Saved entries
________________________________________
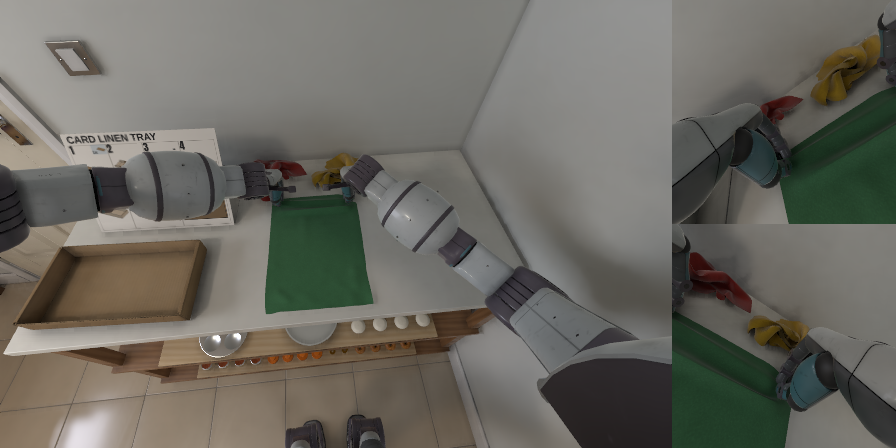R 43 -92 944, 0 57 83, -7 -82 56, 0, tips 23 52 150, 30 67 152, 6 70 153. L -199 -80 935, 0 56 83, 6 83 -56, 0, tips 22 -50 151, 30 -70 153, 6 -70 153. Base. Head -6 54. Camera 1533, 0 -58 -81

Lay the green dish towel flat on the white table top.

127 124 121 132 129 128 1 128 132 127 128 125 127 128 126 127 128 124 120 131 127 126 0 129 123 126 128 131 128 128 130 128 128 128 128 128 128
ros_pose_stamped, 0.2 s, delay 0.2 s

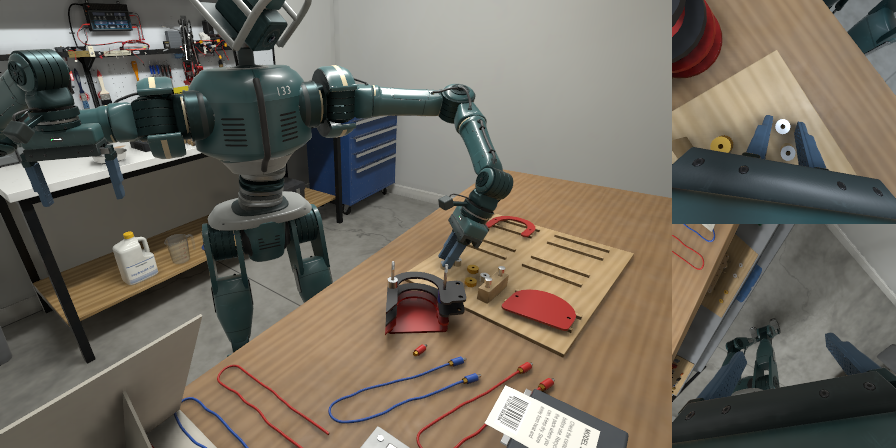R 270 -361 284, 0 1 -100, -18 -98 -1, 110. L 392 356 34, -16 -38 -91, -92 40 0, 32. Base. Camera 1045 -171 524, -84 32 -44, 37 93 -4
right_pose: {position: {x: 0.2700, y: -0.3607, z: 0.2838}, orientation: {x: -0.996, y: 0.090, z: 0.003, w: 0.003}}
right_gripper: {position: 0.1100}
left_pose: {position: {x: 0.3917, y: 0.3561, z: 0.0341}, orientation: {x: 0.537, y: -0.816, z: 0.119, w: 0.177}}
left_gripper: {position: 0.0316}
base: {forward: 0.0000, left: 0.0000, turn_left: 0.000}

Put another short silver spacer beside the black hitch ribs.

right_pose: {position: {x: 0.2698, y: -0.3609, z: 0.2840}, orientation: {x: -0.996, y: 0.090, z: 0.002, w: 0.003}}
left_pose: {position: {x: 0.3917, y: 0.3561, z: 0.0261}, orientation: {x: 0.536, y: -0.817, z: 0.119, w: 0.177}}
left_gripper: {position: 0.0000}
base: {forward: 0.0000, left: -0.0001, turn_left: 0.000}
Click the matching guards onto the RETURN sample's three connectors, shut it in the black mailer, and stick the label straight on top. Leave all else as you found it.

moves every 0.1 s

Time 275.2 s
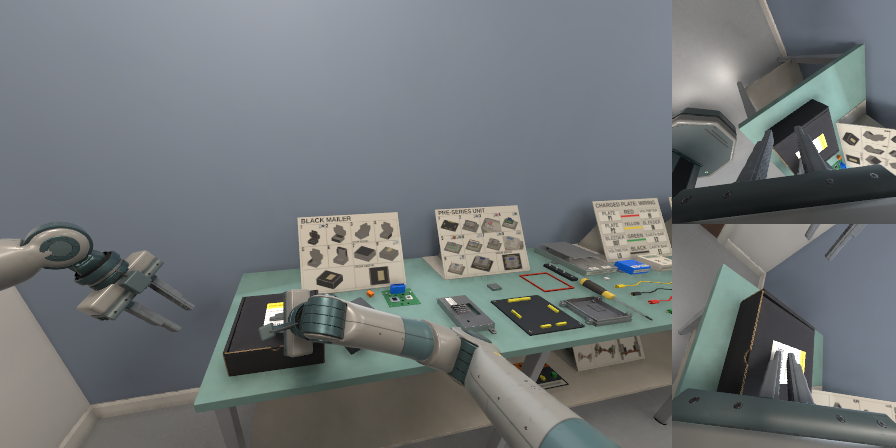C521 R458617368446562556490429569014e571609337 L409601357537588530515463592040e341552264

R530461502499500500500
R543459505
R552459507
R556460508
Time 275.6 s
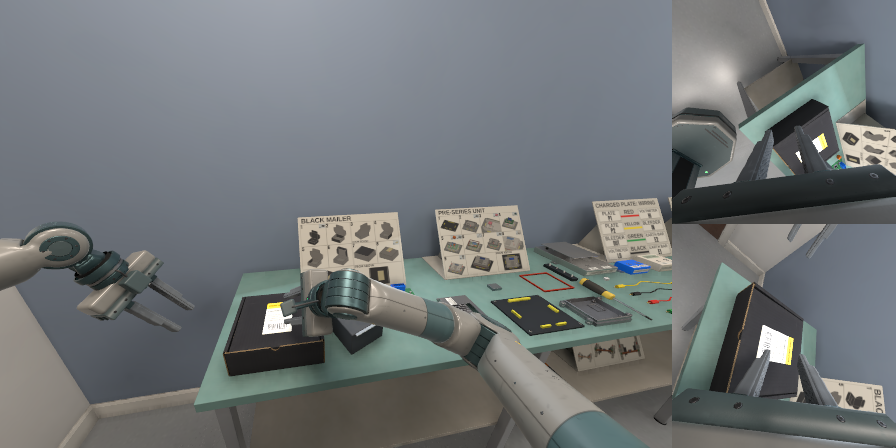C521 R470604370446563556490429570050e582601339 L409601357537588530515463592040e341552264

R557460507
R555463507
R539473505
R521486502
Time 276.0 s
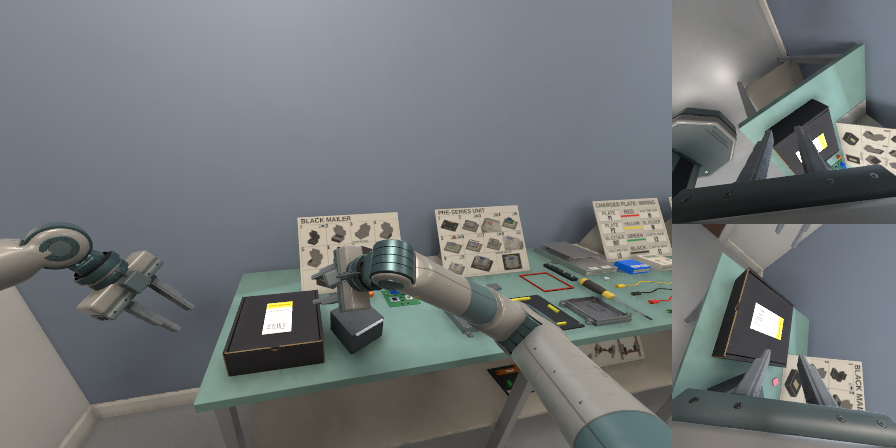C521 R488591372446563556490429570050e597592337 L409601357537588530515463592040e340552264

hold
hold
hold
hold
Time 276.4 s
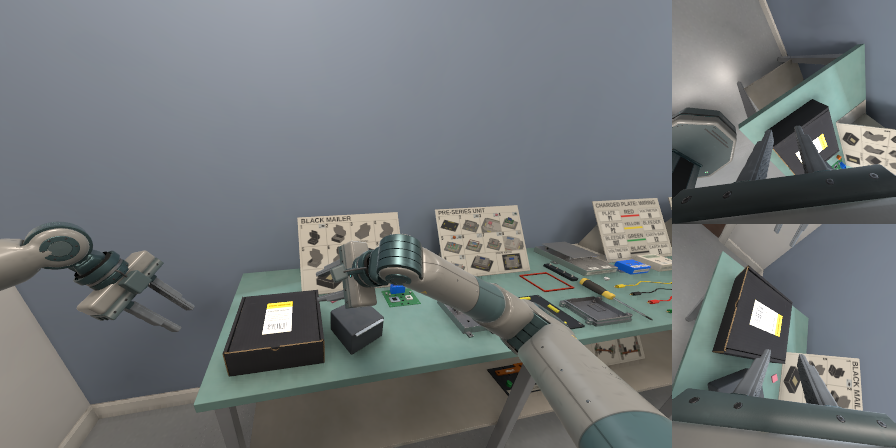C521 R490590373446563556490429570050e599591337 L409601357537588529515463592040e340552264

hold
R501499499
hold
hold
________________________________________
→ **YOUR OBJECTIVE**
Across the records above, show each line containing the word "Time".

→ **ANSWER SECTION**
Time 275.2 s
Time 275.6 s
Time 276.0 s
Time 276.4 s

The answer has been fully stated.